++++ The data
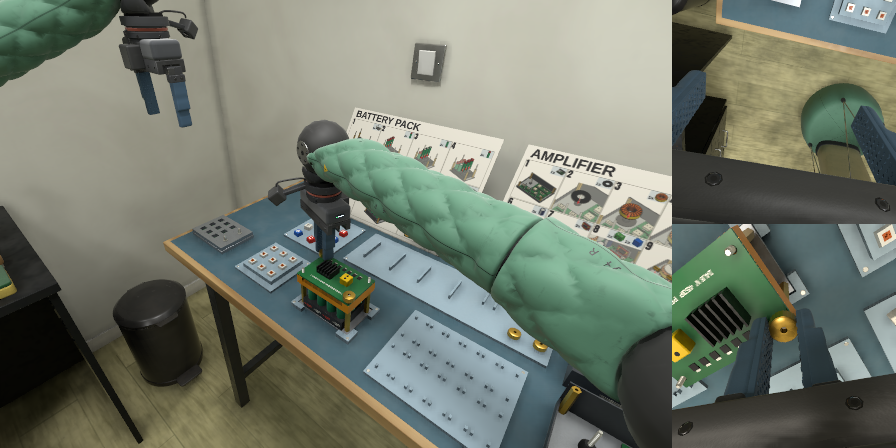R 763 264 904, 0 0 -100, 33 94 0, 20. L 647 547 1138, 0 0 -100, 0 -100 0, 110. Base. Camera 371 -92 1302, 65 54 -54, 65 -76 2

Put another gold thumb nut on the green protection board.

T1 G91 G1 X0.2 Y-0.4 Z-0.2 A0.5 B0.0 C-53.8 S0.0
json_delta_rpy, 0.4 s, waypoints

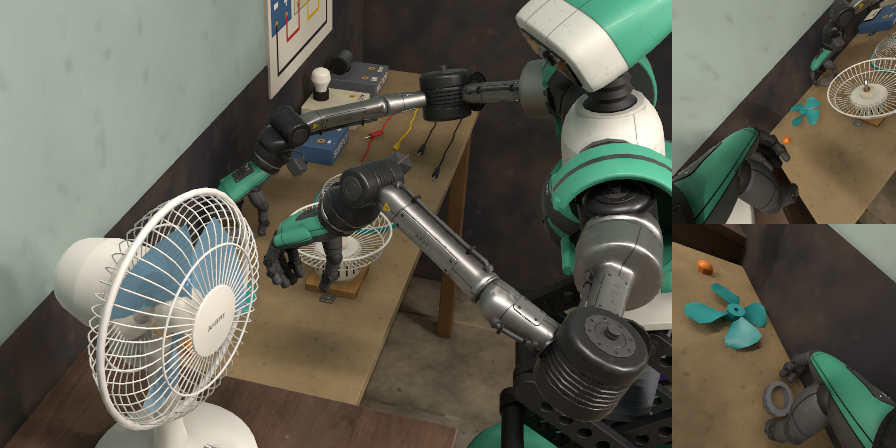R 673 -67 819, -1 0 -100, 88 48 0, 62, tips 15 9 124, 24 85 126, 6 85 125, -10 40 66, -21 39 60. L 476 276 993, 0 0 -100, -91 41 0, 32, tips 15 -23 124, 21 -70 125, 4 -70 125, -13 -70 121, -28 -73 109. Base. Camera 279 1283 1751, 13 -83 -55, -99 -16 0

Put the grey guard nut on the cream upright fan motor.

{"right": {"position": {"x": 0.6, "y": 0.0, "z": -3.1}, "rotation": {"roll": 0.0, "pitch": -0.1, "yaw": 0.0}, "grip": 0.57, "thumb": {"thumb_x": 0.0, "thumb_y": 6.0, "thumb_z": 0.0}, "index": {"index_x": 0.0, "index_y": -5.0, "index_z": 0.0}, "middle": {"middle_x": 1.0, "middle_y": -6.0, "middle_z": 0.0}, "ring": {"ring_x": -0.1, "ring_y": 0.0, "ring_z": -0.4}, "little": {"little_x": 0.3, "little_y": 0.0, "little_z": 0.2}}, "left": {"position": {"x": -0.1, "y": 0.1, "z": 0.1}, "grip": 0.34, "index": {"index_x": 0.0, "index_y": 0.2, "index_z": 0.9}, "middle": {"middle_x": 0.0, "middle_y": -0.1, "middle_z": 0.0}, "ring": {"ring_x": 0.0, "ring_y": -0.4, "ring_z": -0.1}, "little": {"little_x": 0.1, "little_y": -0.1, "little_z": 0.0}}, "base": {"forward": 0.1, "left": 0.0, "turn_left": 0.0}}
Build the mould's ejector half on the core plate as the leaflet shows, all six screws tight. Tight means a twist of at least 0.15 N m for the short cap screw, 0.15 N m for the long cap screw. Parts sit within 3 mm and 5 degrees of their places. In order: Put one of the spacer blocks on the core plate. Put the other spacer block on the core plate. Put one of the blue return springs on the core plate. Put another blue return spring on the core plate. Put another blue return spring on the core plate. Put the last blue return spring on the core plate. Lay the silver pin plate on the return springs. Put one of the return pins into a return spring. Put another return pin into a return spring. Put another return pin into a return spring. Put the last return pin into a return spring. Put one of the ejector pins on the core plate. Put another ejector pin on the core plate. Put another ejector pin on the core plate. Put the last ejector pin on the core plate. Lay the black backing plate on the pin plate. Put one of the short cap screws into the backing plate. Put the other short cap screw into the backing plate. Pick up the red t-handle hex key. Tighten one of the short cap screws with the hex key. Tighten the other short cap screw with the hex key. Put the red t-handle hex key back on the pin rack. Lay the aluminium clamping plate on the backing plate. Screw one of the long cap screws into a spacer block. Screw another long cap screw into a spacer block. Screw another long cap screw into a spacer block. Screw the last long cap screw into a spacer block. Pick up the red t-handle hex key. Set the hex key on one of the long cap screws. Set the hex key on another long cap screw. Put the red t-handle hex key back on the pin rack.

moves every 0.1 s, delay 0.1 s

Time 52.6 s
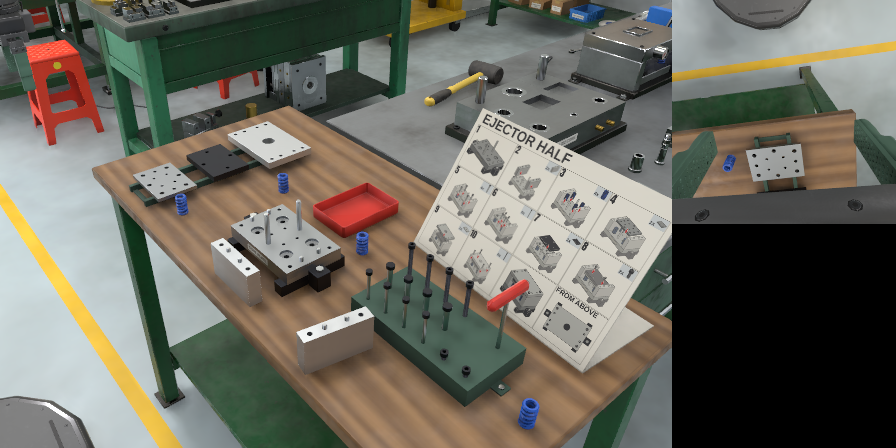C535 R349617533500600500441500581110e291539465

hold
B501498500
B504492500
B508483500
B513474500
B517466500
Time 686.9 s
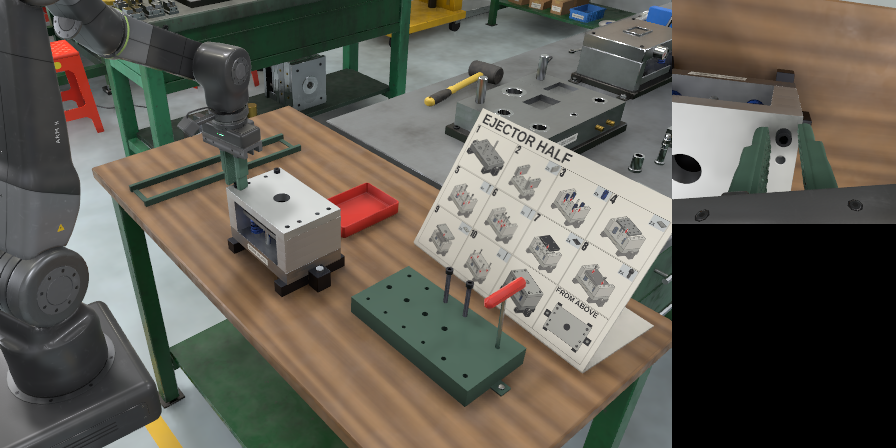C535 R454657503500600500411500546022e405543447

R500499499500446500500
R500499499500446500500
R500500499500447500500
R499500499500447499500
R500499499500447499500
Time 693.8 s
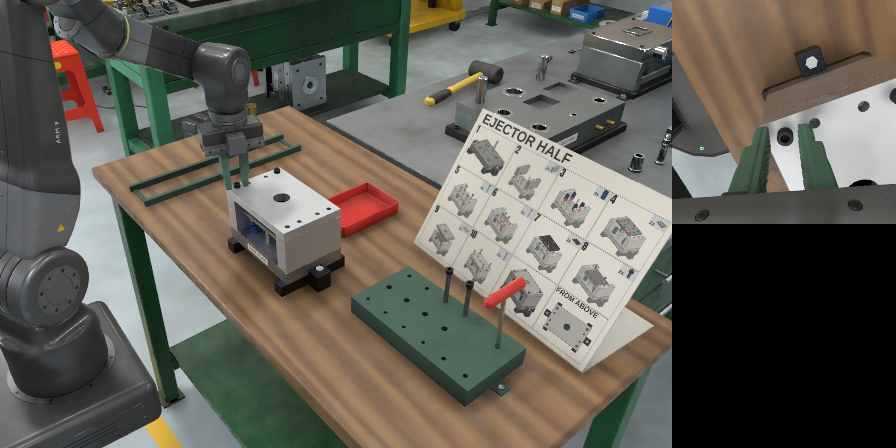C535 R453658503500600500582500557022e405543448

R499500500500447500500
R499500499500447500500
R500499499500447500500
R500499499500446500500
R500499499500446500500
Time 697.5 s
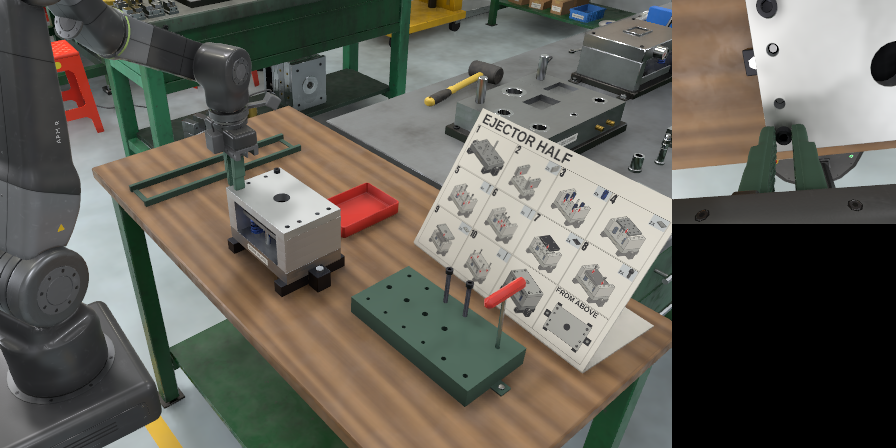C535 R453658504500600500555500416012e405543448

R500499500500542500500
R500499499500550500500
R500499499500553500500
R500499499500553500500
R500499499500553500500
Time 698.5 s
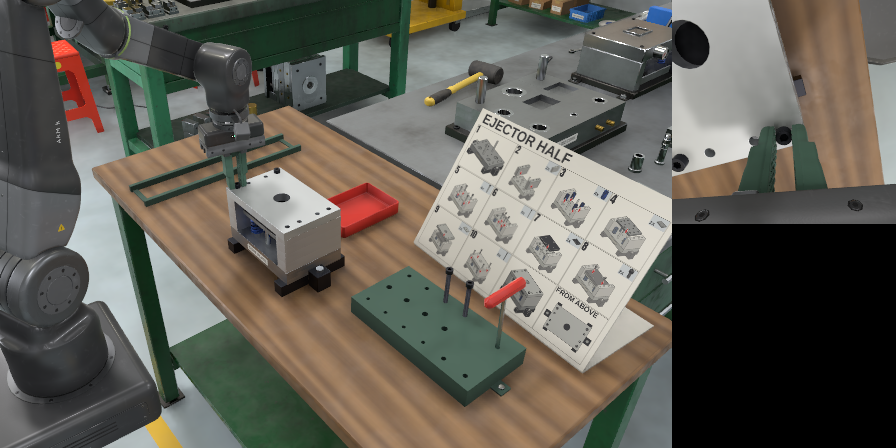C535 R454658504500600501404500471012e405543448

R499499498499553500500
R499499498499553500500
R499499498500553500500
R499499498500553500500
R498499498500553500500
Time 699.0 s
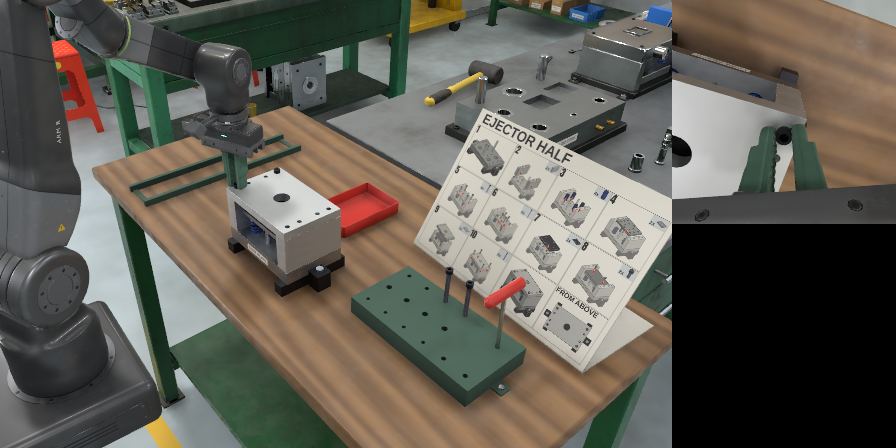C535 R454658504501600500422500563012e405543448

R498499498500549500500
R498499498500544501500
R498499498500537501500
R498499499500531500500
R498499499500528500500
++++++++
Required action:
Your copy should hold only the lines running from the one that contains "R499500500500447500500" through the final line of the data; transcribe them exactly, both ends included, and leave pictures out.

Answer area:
R499500500500447500500
R499500499500447500500
R500499499500447500500
R500499499500446500500
R500499499500446500500
Time 697.5 s
C535 R453658504500600500555500416012e405543448

R500499500500542500500
R500499499500550500500
R500499499500553500500
R500499499500553500500
R500499499500553500500
Time 698.5 s
C535 R454658504500600501404500471012e405543448

R499499498499553500500
R499499498499553500500
R499499498500553500500
R499499498500553500500
R498499498500553500500
Time 699.0 s
C535 R454658504501600500422500563012e405543448

R498499498500549500500
R498499498500544501500
R498499498500537501500
R498499499500531500500
R498499499500528500500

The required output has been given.